The screen argument must be a pipeline Filter. Once the pipeline has been executed successfully, any assets for which the supplied filter yields False will be dropped from the output dataframe. Since this is a post-processing step, it is often helpful to not supply a screen to a pipeline and instead do manual filtering on the pipeline result. For instance, if you have a computationally expensive pipeline and you want to test multiple filters, it would make sense to run the pipeline once, store the result, and then apply different filters to the pipeline output (usually a fast operation) so that you don't have to run it multiple times.

Running Pipelines

Once you have defined a pipeline, the next step is to run it (also referred to as 'executing' a pipeline). The Pipeline object doesn't actually contain any data; instead, it's a "computational expression" that will be evaluated using a particular dataset or datasets. In order to access the data indicated in your pipeline, the pipeline needs to be run. Running a pipeline essentially plugs in real data to all of the computations that were defined in the pipeline.
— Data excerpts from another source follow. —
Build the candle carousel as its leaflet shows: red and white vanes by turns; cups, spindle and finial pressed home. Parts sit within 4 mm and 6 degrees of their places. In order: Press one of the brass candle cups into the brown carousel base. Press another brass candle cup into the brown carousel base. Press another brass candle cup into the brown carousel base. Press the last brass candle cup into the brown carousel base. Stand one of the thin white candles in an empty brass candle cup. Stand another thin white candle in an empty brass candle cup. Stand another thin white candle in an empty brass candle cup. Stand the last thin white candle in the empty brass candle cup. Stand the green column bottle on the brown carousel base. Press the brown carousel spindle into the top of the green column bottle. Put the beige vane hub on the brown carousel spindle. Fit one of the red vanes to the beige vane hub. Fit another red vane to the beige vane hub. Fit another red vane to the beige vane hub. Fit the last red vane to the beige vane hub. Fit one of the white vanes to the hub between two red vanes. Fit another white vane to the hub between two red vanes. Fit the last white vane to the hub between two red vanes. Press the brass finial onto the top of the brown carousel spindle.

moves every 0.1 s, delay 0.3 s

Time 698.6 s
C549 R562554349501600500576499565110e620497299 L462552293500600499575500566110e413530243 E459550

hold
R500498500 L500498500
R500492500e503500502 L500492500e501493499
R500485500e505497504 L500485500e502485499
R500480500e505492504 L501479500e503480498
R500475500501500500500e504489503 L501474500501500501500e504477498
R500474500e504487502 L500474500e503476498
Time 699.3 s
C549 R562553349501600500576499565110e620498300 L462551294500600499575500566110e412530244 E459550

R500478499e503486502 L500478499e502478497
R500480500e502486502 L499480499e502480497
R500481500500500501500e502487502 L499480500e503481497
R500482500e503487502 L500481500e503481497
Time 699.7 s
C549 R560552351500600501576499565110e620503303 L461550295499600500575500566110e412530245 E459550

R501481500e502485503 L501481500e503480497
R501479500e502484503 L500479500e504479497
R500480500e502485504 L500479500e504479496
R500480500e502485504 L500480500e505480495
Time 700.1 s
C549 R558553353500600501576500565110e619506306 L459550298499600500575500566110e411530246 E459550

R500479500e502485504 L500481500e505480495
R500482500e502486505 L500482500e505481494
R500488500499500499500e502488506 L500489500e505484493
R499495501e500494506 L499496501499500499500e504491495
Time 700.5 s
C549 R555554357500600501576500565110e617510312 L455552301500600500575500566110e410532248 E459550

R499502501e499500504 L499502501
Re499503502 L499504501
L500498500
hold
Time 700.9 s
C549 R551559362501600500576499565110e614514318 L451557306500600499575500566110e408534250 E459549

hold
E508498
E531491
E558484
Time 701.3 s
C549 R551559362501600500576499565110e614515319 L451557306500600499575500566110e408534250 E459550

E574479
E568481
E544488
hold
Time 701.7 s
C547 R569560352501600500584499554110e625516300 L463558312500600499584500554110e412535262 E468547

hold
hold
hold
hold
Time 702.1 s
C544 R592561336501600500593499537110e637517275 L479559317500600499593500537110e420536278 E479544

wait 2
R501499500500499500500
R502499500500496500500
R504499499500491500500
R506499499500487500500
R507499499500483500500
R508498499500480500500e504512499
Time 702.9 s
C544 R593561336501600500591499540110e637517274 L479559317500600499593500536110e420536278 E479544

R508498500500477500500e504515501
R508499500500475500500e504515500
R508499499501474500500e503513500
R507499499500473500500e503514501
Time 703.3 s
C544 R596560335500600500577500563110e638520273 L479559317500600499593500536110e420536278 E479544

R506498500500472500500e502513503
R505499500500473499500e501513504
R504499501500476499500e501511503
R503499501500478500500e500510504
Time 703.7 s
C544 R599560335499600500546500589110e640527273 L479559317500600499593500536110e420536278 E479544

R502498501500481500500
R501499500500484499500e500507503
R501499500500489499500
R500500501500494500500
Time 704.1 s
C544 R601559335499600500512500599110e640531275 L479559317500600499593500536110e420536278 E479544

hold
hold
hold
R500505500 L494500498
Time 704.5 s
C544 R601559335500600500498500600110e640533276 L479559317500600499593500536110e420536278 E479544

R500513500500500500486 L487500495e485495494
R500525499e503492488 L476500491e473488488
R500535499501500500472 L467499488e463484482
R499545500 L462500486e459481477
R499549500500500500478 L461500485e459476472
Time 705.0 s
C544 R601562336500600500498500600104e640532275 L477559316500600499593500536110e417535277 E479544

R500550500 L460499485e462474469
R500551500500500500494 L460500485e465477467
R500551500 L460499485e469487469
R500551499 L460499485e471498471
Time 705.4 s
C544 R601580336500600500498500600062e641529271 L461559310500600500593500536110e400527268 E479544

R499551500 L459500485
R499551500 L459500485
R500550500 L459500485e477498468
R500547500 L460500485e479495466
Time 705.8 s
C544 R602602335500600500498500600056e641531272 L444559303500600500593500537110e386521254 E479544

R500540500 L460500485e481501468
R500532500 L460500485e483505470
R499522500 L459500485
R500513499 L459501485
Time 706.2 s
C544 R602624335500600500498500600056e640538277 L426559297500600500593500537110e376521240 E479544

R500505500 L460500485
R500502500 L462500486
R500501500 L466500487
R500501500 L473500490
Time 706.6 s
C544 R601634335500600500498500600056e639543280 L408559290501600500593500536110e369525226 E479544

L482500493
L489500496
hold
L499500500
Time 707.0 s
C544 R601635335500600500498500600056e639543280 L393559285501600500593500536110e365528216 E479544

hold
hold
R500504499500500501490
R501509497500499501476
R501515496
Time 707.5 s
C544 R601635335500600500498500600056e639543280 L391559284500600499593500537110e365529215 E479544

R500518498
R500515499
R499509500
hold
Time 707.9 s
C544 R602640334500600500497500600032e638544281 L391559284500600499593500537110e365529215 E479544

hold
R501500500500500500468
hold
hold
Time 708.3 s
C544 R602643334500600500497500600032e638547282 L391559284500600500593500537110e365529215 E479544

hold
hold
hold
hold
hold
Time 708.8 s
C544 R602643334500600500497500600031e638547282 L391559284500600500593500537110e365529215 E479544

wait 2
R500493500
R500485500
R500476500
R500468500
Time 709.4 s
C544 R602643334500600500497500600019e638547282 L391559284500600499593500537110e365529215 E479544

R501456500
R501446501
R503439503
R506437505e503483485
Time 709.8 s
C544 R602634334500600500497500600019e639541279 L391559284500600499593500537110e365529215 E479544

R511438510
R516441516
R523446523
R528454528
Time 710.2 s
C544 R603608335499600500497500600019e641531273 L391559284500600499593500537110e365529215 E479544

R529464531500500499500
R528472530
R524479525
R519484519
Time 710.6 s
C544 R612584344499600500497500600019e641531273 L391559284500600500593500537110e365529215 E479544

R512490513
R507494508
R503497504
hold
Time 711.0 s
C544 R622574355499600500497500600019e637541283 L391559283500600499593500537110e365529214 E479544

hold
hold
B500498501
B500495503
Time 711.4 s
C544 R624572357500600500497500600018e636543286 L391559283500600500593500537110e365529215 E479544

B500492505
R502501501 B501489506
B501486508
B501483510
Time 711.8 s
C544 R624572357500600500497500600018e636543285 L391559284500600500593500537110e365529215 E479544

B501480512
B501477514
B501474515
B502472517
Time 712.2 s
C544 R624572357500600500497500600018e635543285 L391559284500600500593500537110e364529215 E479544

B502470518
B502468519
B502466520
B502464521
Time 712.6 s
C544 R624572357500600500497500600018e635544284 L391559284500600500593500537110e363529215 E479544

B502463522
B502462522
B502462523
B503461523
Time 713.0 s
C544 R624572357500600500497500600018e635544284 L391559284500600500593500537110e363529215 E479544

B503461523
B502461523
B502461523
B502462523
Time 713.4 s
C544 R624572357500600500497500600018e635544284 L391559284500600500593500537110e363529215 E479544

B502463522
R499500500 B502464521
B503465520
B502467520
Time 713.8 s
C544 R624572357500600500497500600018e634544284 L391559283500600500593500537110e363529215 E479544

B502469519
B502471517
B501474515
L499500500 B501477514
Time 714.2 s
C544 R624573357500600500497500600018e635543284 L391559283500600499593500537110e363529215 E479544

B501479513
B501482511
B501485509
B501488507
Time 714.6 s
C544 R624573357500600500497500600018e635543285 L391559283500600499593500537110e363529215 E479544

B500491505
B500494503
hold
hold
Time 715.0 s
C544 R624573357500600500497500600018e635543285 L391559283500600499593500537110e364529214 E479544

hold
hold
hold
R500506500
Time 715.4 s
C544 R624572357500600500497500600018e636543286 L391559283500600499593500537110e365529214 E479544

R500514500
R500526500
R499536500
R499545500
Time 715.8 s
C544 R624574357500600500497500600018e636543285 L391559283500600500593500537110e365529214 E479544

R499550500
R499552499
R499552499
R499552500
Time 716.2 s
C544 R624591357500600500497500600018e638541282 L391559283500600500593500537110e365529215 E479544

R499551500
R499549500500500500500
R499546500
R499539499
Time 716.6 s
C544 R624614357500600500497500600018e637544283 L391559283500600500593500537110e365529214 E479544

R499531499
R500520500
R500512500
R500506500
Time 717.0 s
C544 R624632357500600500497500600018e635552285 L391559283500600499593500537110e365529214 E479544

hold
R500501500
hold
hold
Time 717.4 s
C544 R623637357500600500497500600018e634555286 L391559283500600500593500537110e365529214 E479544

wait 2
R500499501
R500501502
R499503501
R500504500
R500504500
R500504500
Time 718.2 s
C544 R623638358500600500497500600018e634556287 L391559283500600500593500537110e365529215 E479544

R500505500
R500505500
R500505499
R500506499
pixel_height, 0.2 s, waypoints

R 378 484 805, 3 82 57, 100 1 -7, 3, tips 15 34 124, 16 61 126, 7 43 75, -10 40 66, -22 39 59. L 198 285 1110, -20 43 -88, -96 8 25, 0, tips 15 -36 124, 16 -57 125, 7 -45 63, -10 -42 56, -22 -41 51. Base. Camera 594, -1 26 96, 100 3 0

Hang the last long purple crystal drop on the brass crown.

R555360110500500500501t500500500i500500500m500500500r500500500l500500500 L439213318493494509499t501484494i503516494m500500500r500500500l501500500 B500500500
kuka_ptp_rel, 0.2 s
Thanks to DataSets and BoundColumns, the pipeline engine knows where to get the data to plug in to a Pipeline definition. In addition, the pipeline knows about the trading calendar and the existence of any listed assets that correspond to its domain. As a result, pipeline knows how to load the required data to evaluate its computations for the dynamic set of all active equities in the specified domain each day. Under the hood, pipeline is able to perform these computations extremely efficiently by pre-fetching data and chunking its computations. By default, pipelines in the IDE are run in 6-month chunks while pipelines in Research are run in 12-month chunks, allowing pipeline to pre-fetch more data and perform the required computations more quickly. Importantly, the chunksize does not affect the output of pipeline, it only affects the speed and memory usage of the pipeline engine.

Pipeline also knows about timestamps in each dataset, so it can surface data in a point-in-time fashion and prevent lookahead bias. The result of a pipeline is evaluated one day at a time and pipeline computations are only allowed to access data that was available prior to the simulation date. For example, if a pipeline was run from 01/01/2017 to 01/01/2018, a data point that was learned on 05/01/2017 (timestamp at 05/01/2017 6:00pm ET) will only be available when computing the results for 05/02/2017 onward. The concept of point-in-time data on Quantopian is further explained here in the Data Reference.

The output of running a pipeline depends on the environment in which it is run. In Research, a pipeline is run using run_pipeline(), which requires explicit start and end dates to be provided. In the IDE, a pipeline must be 'attached' to an algorithm where it is evaluated on each day of a backtest. For more on pipeline outputs, refer to Running Pipelines in Research and Running Pipelines in the IDE.